ACAYUCAN: “Operación Jerónimo”, en marcha

Angel Gabriel FERNÁNDEZ.- (1) Para el acayuqueño que no sale del primer cuadro de la ciudad, de sus barrios y colonias, les informamos que la ciudad está en virtual estado de sitio: los tres principales accesos y salidas hacia Sayula, Oluta y Soconusco tuvieron que ser militarizados; tuvieron que instalar una fuerza mista entre Ejército y elementos de la Secretaría de Seguridad Pública, listas las fuerzas para en cualquier momento hacer una acción “envolvente” y tomar la ciudad, como se acostumbra en las guerras, sólo que aquí no se combate a ningún invasor o a grupos revolucionarios o extranjeros; la guerra aquí es de mexicanos contra mexicanos; de paisano a paisano.

Aquí el enemigo se llama inseguridad, violencia.

(2)

Y es que mientras durante décadas los acayuqueños se durmieron tranquilamente y se despertaron también de manera pacífica y con toda la actitud para ganarse el pan aunque sea como vendedores ambulantes…un día despertaron y se encontraron con el monstruo de la violencia.

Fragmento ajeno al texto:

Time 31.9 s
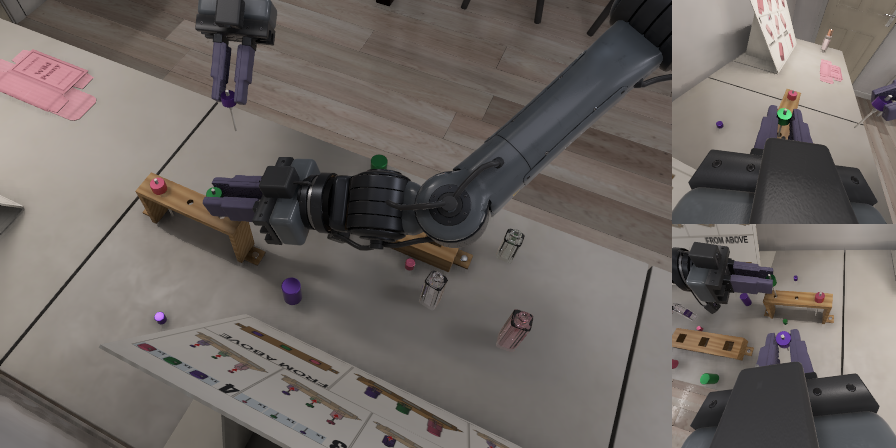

De Acayucan sólo se hablaba en el panorama estatal como el pueblo donde había un manantial llamado Temoyo sobre el que corría el mito de que quien tomara agua del mismo, ya no se iba de la ciudad.

Pero a esta ciudad le ocurrió lo que en el considerado cuento más corto del mundo que escribió el guatemalteco Augusto Monterroso:

“Cuando despertó, el dinosaurio (monstruo) todavía estaba allí”.

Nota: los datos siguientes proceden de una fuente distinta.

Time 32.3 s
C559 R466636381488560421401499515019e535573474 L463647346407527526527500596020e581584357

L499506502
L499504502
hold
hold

El dinosaurio, el monstruo, siempre ha estado en Acayucan, sólo que estaba dormido. Es decir, ha sido tierra de gente brava, cuna de revolucionarios, tierra en donde ni terremotos brutales como el del año 1957 que destruyó la iglesia de San Martín Obispo los ha doblegado. En Acayucan su gente ve hacia abajo a sus semejantes sólo para ayudarlos a levantarse.

Pero el dinosaurio siempre ha estado aquí…y despertó.

Despertó de manera brutal: secuestros, asesinatos en pleno centro de la ciudad, robos a una cuadra del palacio, asaltos a pleno parque Juárez.

El monstruo es la inseguridad y la violencia.

(3)

La presente columna se llama “Operación Jerónimo en marcha”. La “Operación Jerónimo fue puesta en práctica el primero de abril del año 2010  por el gobierno de los Estados Unidos, con el propósito de combatir al considerado terrorista número uno del mundo e incitador de la violencia: Osama Bin Laden.

Pada dicha operación se movilizó a los elementos del Ejército y de la Marina que se consideraban más capaces; eran 24 expertos en armas, explosivos, combate cuerpo a cuerpo y entrenados para cualquier contratiempo. Se trataba de neutralizar a la violencia. Y se hizo.

Lamentablemente, la presencia de elementos policiacos en la zona de Acayucan ha reportado pocas o nulas acciones en contra de la delincuencia; incluso, pese al blindaje, en Sayula de Alemán aparecieron dos cadáveres en pedazos y en la colonia Los Gavilanes Acayucan hubo un baleado supuestamente por intento de asalto.

Muchos policías y muchos militares, parece ser, ya no espantan a nadie.

La “Operación Jerónimo” que en la zona de Acayucan sería contra el terrorismo número uno llamado violencia, sólo va a tener éxito el día que haya coordinación entre todas las fuerza y que todas las fuerzas estén combatiendo al máximo. En Acayucan el Ejército ha andado de ambulante primero en las ex instalaciones de La Llanura, luego en un hotelucho a orillas de la carretera Costera del Golfo y últimamente refundido allá por la prepa Acayucan. La Marina por su parte estuvo en la ex UDA y luego pasó a su propio cuartel en la esquina de las calles Riva Palacio y Zaragoza, aunque se dice que ya ni marinos hay. Un cuartel militar que supuestamente se construía rumbo a Congregación Hidalgo, está incompleto.

A la guerra no se va sin fusil.

Los elementos necesitan equipo y comodidad, además de labores de inteligencia, para poder hacer su trabajo. Los militares tienen códigos de conducta, de ética y de honor, pero los delincuentes no, así que la lucha es desigual.